Henry W. Tate

Henry Wellington Tate (circa 1860 - 1914) was an oral historian from the Tsimshian First Nation in British Columbia, Canada, best known for his work with the anthropologist Franz Boas.

Little is known of his early life in Lax Kw'alaams (a.k.a. Port Simpson), B.C. He was probably the son of Arthur Wellington Clah, an hereditary chief and prominent early Christian convert who had taught the Tsimshian language to the Anglican lay missionary William Duncan in the 1850s.

In 1903 Boas wrote to Clah, on the recommendation of his Tlingit-Kwakwaka'wakw informant George Hunt, expressing an interest in finding someone with whom to work on a description of Tsimshian culture. Clah turned the correspondence over to Tate, and Tate began to send Boas information, especially transcribed oral narratives, through the mail. It seems certain that Boas and Tate never met face to face. The result was Boas's long 1916 monograph Tsimshian Mythology. When that volume appeared, Boas wrote in its preface that "Mr. Tate died in April 1914."

One of the few insights into Tate's life in Tsimshian Mythology comes in a discussion of clan-to-clan adoption, citing Tate's adoption from the Laxsgiik (Eagle clan) into the Gispwudwada (Killerwhale clan) of the Gispaxlo'ots tribe by his maternal grandfather, and his subsequent adoption of his own daughter into the Gispwudwada as well.

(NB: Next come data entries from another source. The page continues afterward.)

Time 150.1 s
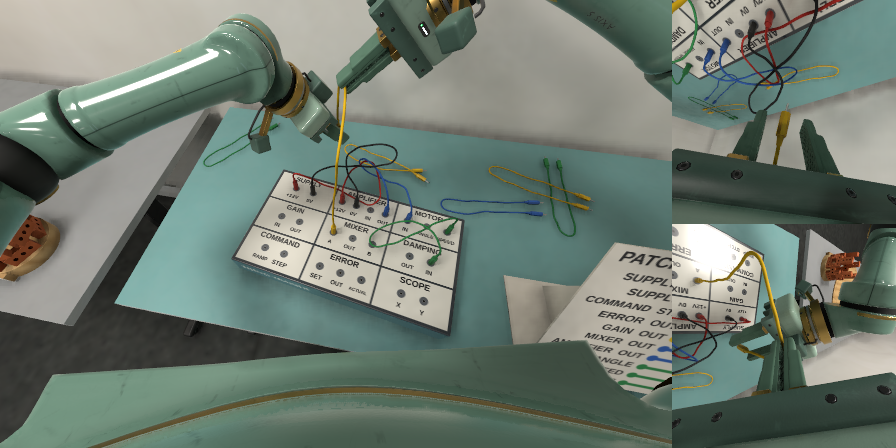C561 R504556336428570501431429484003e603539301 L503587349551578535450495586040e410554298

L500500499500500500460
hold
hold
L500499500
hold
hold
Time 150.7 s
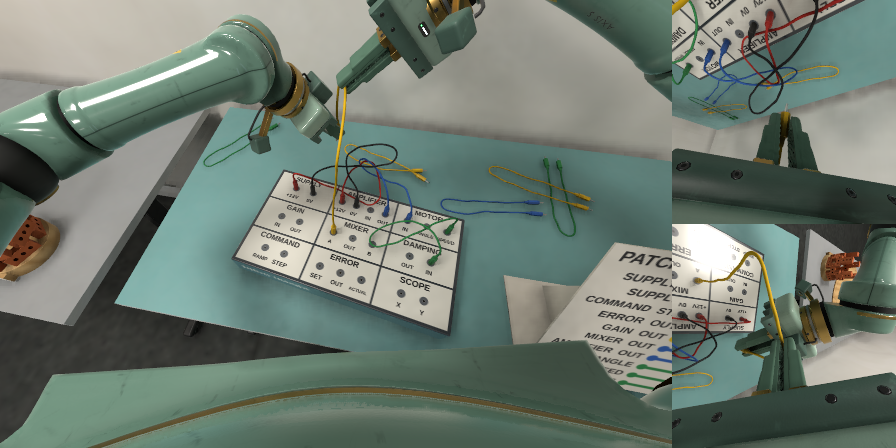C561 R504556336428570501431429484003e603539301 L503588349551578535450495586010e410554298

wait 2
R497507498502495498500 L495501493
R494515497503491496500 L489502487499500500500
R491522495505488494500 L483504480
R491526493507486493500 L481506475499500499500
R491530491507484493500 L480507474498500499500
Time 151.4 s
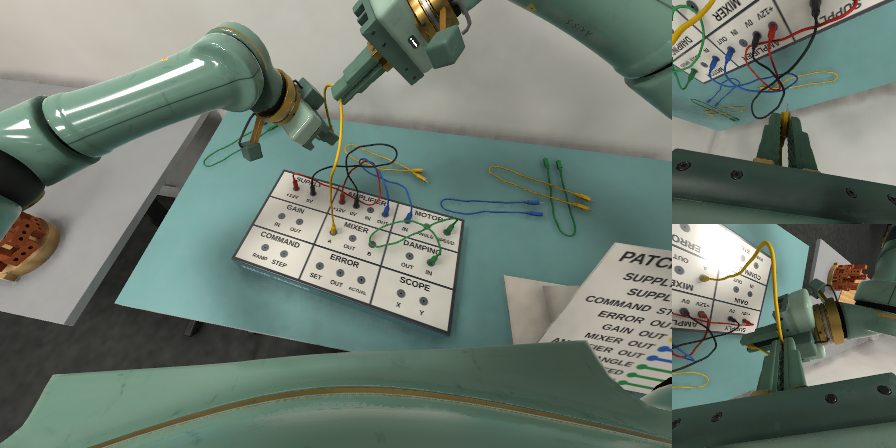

Boas and Tate's correspondence is housed at the American Philosophical Society in Philadelphia. It includes complaints by Boas that Tate is resisting his instructions by writing the stories in English first, and then translating into his own Tsimshian, instead of transcribing his informants' Tsimshian first.

In the 1930s, Tate's widow, now known as "Mrs. Sam Bennett," of the Gits'iis tribe, served as a key informant to the anthropologist Viola Garfield during her fieldwork in Lax Kw'alaams.

Aspersions were cast on the reliability or thoroughness of Tate's work by a 1917 review of Tsimshian Mythology written by Marius Barbeau, who had by then done much more extensive, face-to-face fieldwork in Lax Kw'alaams with Clah's grandson, William Beynon. The literary historian Ralph Maud has written at length on the complicated give-and-take which resulted in the publication of Tate's stories and the possible cultural distortions that resulted. Maud has also produced a volume which reformats Tate's stories to bring out the poetry in his English.